Outpatient treatment is a less intensive type of recovery program in which people receive counseling and medical oversight during the day but return home at night. This option is helpful for those who wish to continue working or attending school while recovering from an addiction. It is also useful as step-down treatment after completing an inpatient program.

After a person completes an inpatient or outpatient treatment program, it is imperative to follow up with aftercare treatment to help maintain sobriety. It is easy to slip back into active addiction without ongoing support for recovery. Many people attend aftercare services for weeks or months after treatment ends, while some people attend for life. Some examples of aftercare include regular attendance of 12-Step meetings, such as Alcoholics Anonymous (AA) or Narcotics Anonymous (NA), or follow-up appointments with your counselor or therapist.


  1. National Institute on Drug Abuse. (2016). Misuse of Prescription Drugs.
  2. National Institute on Drug Abuse. (2016). What is the Scope of Prescription Drug Misuse?
  3. National Institute on Drug Abuse. (2016). How Many People Suffer Adverse Health Consequences from Misuse of Prescription Drugs?
  4. National Institute on Drug Abuse. (2016).

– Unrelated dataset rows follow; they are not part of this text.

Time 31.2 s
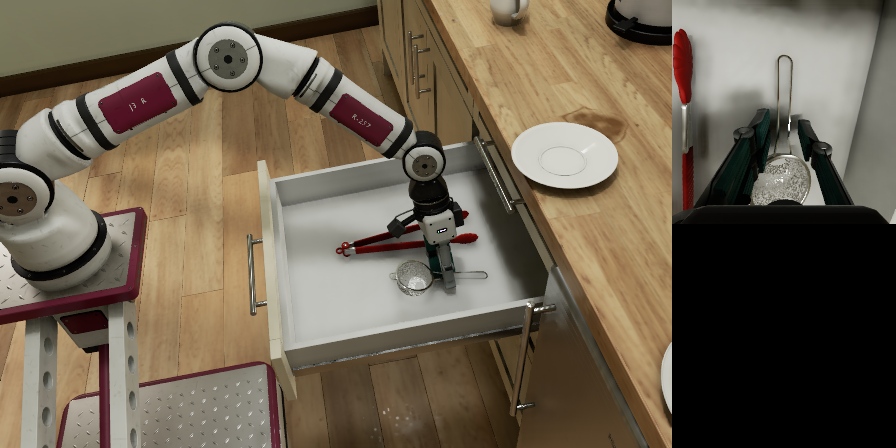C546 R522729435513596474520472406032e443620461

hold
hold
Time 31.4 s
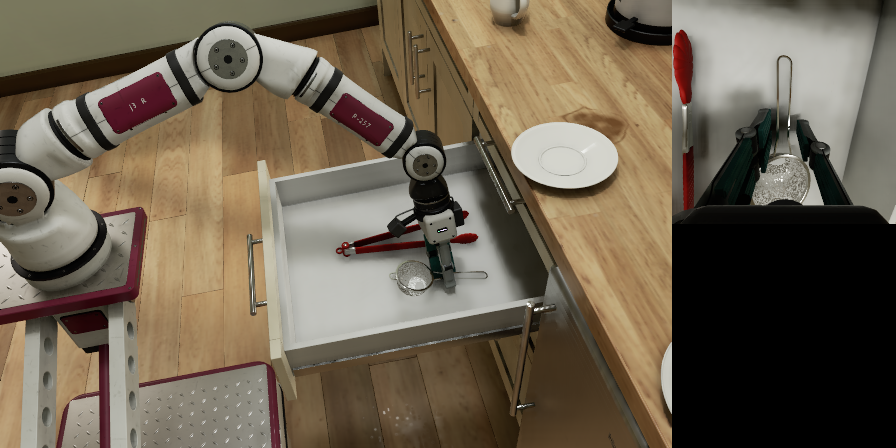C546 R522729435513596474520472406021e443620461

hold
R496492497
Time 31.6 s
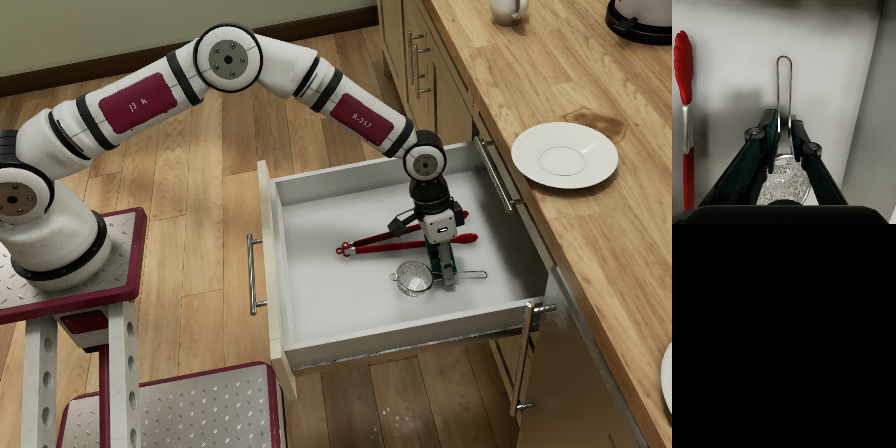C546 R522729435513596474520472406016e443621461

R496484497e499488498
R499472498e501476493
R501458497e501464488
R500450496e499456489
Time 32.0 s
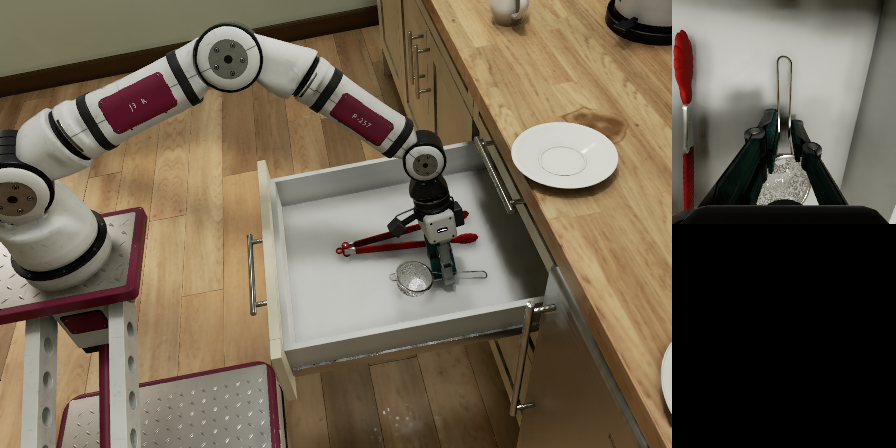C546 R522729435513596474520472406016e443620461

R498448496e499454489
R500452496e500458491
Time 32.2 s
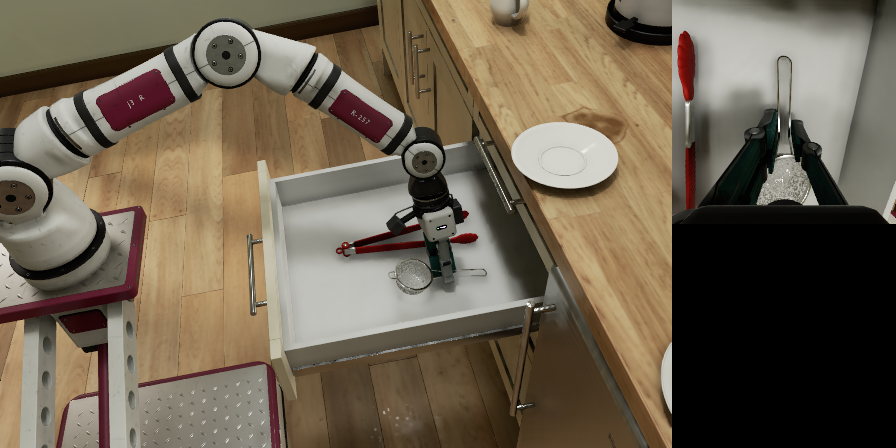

Is it Safe to Use Prescription Drugs in Combination with Other Medications?
  5. American Psychiatric Association. (2013). Diagnostic and Statistical Manual of of Mental Disorders (DSM-5). Arlington, VA: American Psychiatric Publishing.
  6. National Institute on Drug Abuse. (2018). Which classes of prescription drugs are commonly misused?
  7. Althobaiti, Y.S. & Sari, Y. (2016). Alcohol Interactions with Psychostimulants: An Overview of Animal and Human Studies. Journal of addiction research and therapy, 7(3), 281.
  8. National Institute on Drug Abuse. (2018). Heroin.
  9. National Institute on Alcohol Abuse and Alcoholism. (n.d.) Alcohol’s Effects on the Body.
  10. Jiao, X., Velez, S., Ringstad, J., Eyma, V., Miller, D., & Bleiberg, M. (2009). Myocardial Infarction Associated with Adderall XR and Alcohol Use in a Young Man. Journal of the American Board of Family Medicine, 22 (2), 197-201.